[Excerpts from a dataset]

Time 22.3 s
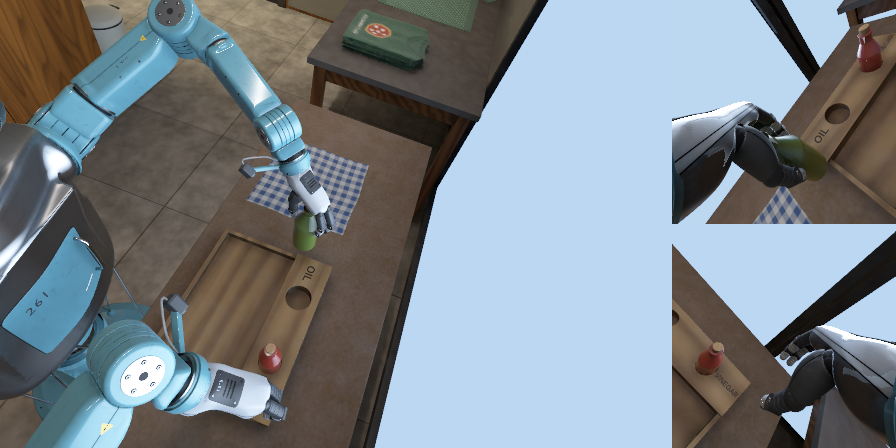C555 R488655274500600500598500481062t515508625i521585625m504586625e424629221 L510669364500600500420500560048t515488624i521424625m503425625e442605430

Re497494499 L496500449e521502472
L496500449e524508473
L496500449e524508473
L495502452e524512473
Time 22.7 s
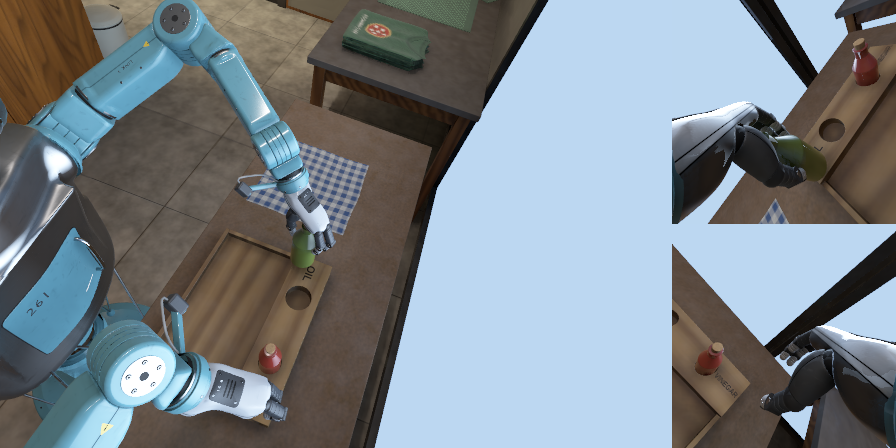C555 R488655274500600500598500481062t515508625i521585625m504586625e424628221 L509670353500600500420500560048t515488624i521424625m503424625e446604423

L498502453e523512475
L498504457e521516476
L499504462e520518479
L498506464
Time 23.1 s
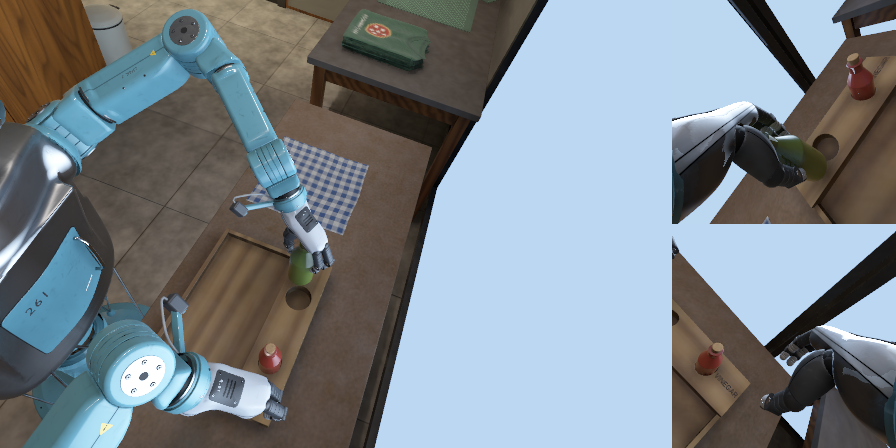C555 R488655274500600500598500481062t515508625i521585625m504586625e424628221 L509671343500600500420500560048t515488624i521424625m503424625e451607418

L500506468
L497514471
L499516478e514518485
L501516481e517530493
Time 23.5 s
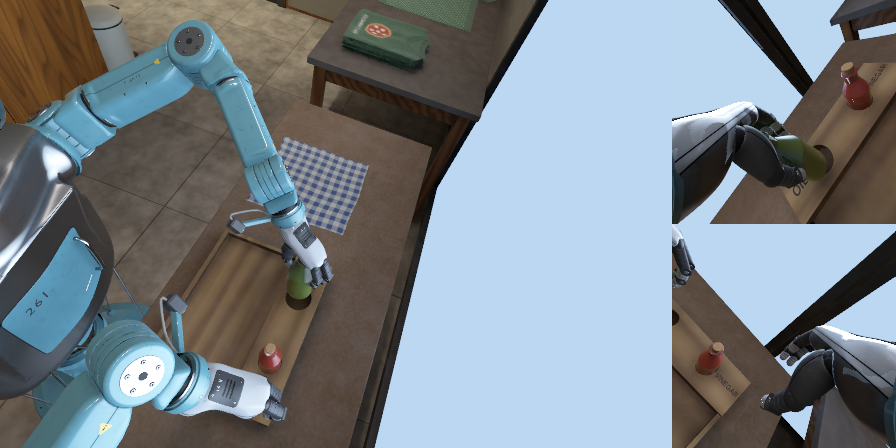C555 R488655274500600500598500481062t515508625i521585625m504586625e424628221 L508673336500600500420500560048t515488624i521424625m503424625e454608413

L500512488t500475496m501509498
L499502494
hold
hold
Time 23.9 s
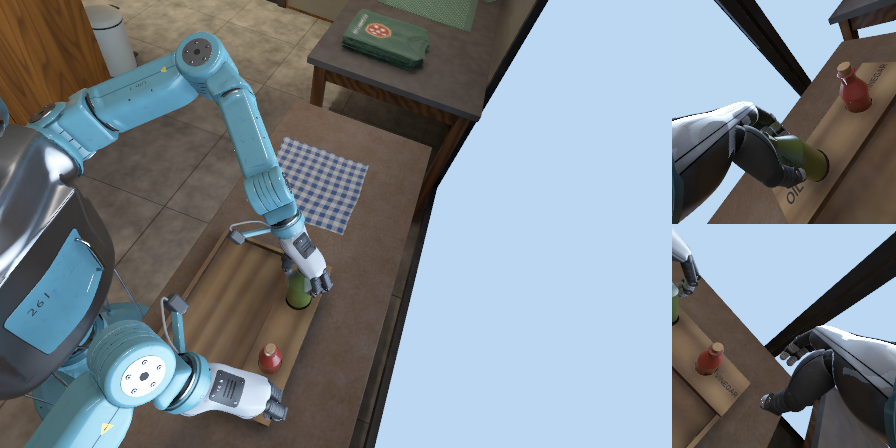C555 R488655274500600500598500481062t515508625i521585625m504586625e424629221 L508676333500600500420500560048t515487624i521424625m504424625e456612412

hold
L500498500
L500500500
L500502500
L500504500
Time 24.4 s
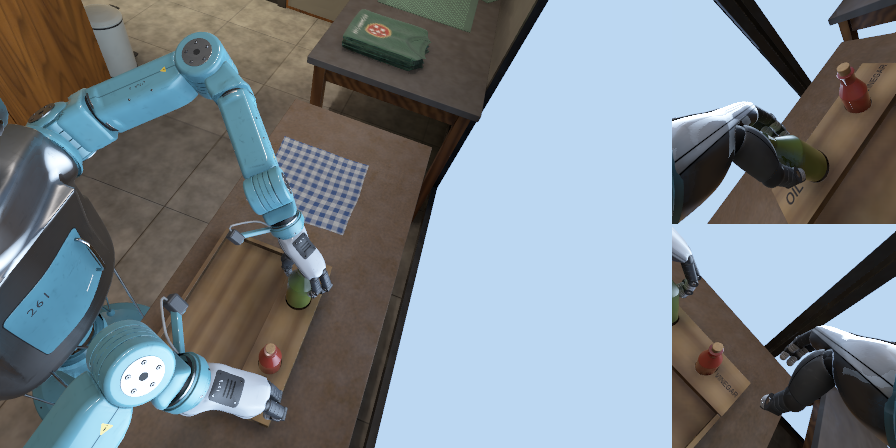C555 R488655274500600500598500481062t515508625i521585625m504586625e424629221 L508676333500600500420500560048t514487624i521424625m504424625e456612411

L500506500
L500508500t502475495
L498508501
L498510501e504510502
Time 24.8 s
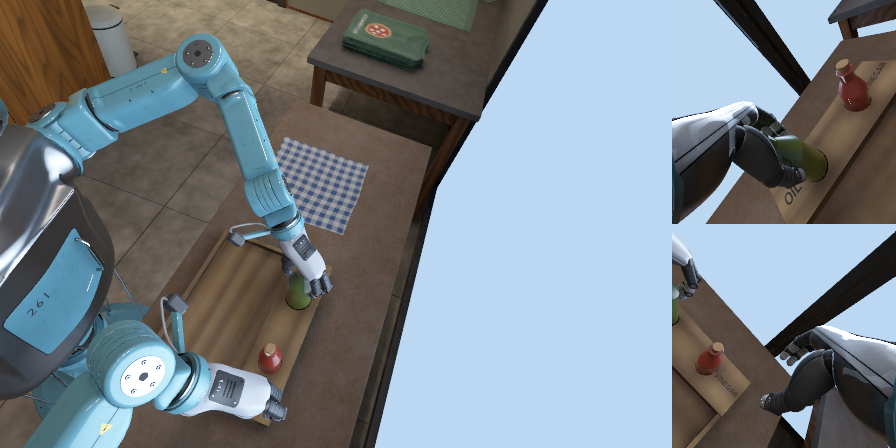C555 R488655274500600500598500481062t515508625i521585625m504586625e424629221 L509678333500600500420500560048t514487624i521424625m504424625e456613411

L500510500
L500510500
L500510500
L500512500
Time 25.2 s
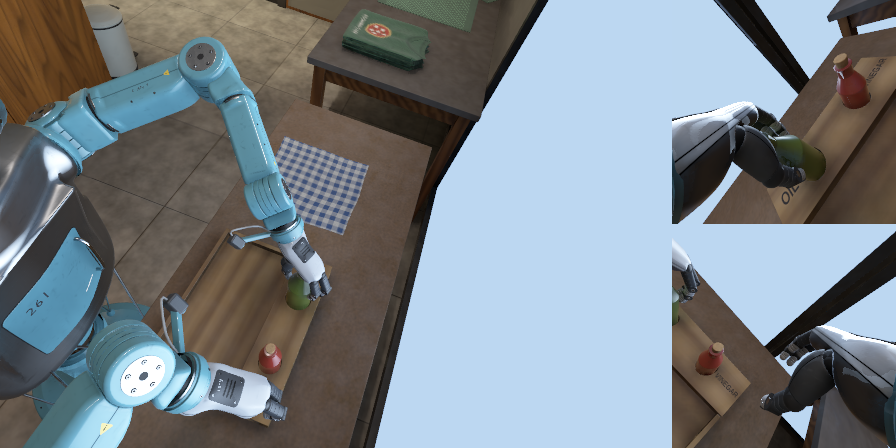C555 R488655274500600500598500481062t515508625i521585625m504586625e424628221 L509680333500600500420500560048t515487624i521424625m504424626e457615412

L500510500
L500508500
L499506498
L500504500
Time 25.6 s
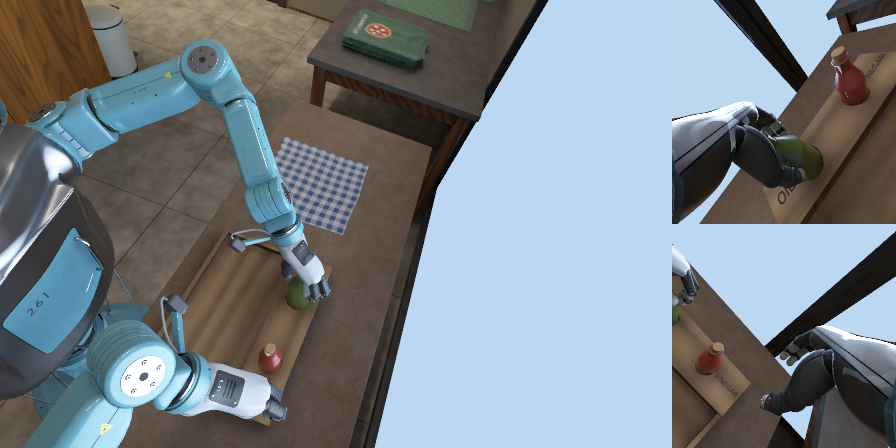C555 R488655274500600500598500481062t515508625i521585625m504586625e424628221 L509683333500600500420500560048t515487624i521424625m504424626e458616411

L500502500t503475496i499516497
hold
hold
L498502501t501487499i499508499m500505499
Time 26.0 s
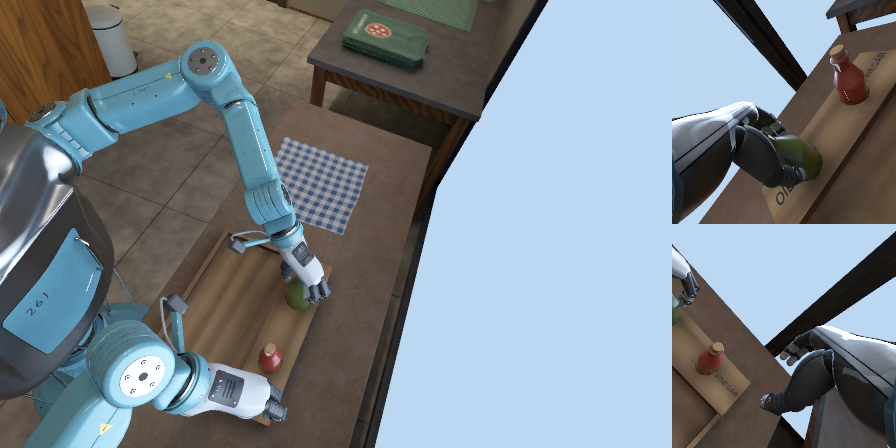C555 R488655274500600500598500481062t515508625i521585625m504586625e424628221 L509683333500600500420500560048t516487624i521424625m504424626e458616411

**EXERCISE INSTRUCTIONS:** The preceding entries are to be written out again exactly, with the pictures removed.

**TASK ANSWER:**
Time 22.3 s
C555 R488655274500600500598500481062t515508625i521585625m504586625e424629221 L510669364500600500420500560048t515488624i521424625m503425625e442605430

Re497494499 L496500449e521502472
L496500449e524508473
L496500449e524508473
L495502452e524512473
Time 22.7 s
C555 R488655274500600500598500481062t515508625i521585625m504586625e424628221 L509670353500600500420500560048t515488624i521424625m503424625e446604423

L498502453e523512475
L498504457e521516476
L499504462e520518479
L498506464
Time 23.1 s
C555 R488655274500600500598500481062t515508625i521585625m504586625e424628221 L509671343500600500420500560048t515488624i521424625m503424625e451607418

L500506468
L497514471
L499516478e514518485
L501516481e517530493
Time 23.5 s
C555 R488655274500600500598500481062t515508625i521585625m504586625e424628221 L508673336500600500420500560048t515488624i521424625m503424625e454608413

L500512488t500475496m501509498
L499502494
hold
hold
Time 23.9 s
C555 R488655274500600500598500481062t515508625i521585625m504586625e424629221 L508676333500600500420500560048t515487624i521424625m504424625e456612412

hold
L500498500
L500500500
L500502500
L500504500
Time 24.4 s
C555 R488655274500600500598500481062t515508625i521585625m504586625e424629221 L508676333500600500420500560048t514487624i521424625m504424625e456612411

L500506500
L500508500t502475495
L498508501
L498510501e504510502
Time 24.8 s
C555 R488655274500600500598500481062t515508625i521585625m504586625e424629221 L509678333500600500420500560048t514487624i521424625m504424625e456613411

L500510500
L500510500
L500510500
L500512500
Time 25.2 s
C555 R488655274500600500598500481062t515508625i521585625m504586625e424628221 L509680333500600500420500560048t515487624i521424625m504424626e457615412

L500510500
L500508500
L499506498
L500504500
Time 25.6 s
C555 R488655274500600500598500481062t515508625i521585625m504586625e424628221 L509683333500600500420500560048t515487624i521424625m504424626e458616411

L500502500t503475496i499516497
hold
hold
L498502501t501487499i499508499m500505499
Time 26.0 s
C555 R488655274500600500598500481062t515508625i521585625m504586625e424628221 L509683333500600500420500560048t516487624i521424625m504424626e458616411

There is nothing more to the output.